Eddy Saller zählt vielleicht nicht zu den produktivsten, aber zu den berüchtigtsten österreichischen Regisseuren der 60er und 70er Jahre. Nach seinem Debütfilm GEISSEL DES FLEISCHES sollte vor allem SCHAMLOS mit Udo Kier in einer seiner allerersten Hauptrollen Kultstatus erlangen (nicht zuletzt, weil dieser Film auch in der Edition Österreichischer Film vor einigen Jahren auf DVD veröffentlicht wurde). In den 70ern drehte Saller nur noch reinrassige Erotik- und Sexfilme, die vor allem aufgrund ihrer prägnanten Titel bestechen: LIEBE DURCH DIE AUTOTÜR, GEILE NICHTEN und schließlich MONIQUE – MEIN HEISSER SCHOSS, eine österreichisch-französische Produktion. Die ImdB listet für die 80er und 90er Jahre überraschenderweise lediglich Jobs als Kameramann und Beleuchter, was doch als herber Verlust für die österreichische Filmlandschaft zu werten ist.

GEISSEL DES FLEISCHES ist, wie es sich für einen ausgezeichneten Erstlingsfilm gehört, erst einmal krude und rau. Rapide Schnitte, harte Kontraste und vor allem lauter freche Blicke der Kamera unter die knappen Miniröcke der Damen. Ja, wir befinden uns hier in den swingin’ 60s einer Metropole, die gerade wieder erstanden ist, die sich an einem neuen Zeitgeist zu orientieren sucht und aufgrund dessen neue Probleme zu verarbeiten hat. Auf ähnliches macht uns schon der Einleitungstext des Films aufmerksam.

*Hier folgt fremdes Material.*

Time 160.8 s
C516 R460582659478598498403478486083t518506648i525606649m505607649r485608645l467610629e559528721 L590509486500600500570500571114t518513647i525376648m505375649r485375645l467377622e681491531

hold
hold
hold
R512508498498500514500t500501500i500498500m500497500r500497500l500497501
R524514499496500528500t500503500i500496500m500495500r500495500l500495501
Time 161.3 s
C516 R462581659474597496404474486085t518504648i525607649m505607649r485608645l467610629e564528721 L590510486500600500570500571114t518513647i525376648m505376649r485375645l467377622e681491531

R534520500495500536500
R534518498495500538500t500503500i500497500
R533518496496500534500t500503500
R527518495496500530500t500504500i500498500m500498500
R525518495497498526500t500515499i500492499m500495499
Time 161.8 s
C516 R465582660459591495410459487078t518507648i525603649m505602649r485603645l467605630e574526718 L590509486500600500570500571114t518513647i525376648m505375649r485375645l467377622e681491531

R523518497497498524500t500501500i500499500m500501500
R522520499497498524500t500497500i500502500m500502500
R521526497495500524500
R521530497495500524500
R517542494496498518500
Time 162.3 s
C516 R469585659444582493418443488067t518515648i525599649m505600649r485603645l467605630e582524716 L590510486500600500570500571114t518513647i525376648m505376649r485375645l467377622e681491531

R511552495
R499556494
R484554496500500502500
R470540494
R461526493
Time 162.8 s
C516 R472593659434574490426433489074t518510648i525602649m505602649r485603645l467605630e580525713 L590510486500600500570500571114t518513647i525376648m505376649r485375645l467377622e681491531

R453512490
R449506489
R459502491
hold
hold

Natürlich ist Jablonsky nicht der gemeine Triebtäter, der im Blutrausch auf junge Frauen losgeht. In der Schule für sein Aussehen gehänselt, von seinen Eltern wenig geliebt, aber immerhin als Pianist recht erfolgreich, trifft er in schummrigen Bars immer wieder auf besonders freizügige Damen, die ihn reizen und mit ihm spielen. Ist es da nur natürlich, wenn er sozusagen die Gelegenheit beim Schopfe packt? An diesem Diskurs ist GEISSEL DES FLEISCHES aber nicht interessiert. Denn in diesem Film gibt es praktisch NUR Frauen, die in wenig Kleidung vor unseren Augen herumtänzeln und den Männern hübsche Augen machen. Am Schluss - Jablonsky ist verurteilt und der Staatsanwalt beklagt die Abschaffung der Todesstrafe - gibt der Film indirekt den verwirrten Männern Recht, wenn in einem Cafe mal wieder zwei besonders knapp bekleidete Mädchen von einem Passanten und selbstverständlich Eddy Sallers Kamera begutachtet werden. Schöne neue Welt!

Abgesehen von dieser fragwürdigen und veralteten Weltsicht ist die Problematik, der der Film zugrunde liegt, durchaus noch aktuell. Nur will uns GEISSEL DES FLEISCHES vordergründig mit einer flotten Crime-Story unterhalten, was zumeist auch gelingt. Vor allem in der zweiten Hälfte, wenn sich die Geschichte vielmehr darauf konzentriert, wie die Polizei Jablonsky festnehmen will und dabei in ein ganz schäbiges Etablissement gerät, kommen kaum mehr Längen auf. Dazu trägt auch die flotte Musik des Wiener Komponisten Gerhard Heinz (DER BOCKERER) bei, dessen Compilation MELODIES IN LOVE in jede ordentliche CD-Sammlung gehört.

Star des Films ist aber zweifelsohne Herbert Fux. Der am 13. März 2007 verstorbene und leider oftmals unterschätzte Schauspieler in fast 200 Film- und Fernsehproduktionen übt sich mit stoischem Gesichtsausdruck im Unterspielen – Fans seines diabolischen Grinsens werden leider enttäuscht sein. Zu seiner beispiellosen Karriere noch etwas zu schreiben, wäre in etwa so sinnlos wie Eulen nach Athen zu tragen, denn welcher Schauspieler kann schon von sich behaupten, mit Ingmar Bergman und Werner Herzog auf der einen und Jess Franco und Alois Brummer auf der anderen Seite gearbeitet zu haben.

Fazit:

Inhaltlich zwar etwas fragwürdig, aber da sollte man knapp 50 Jahre später einfach drüber stehen. GEISSEL DES FLEISCHES kann auch heute noch recht viel Spaß bereiten, vorausgesetzt man besitzt eine gewisse Affinität zu verruchten, leicht trashigen Gangsterfilmen mit viel nackter Haut.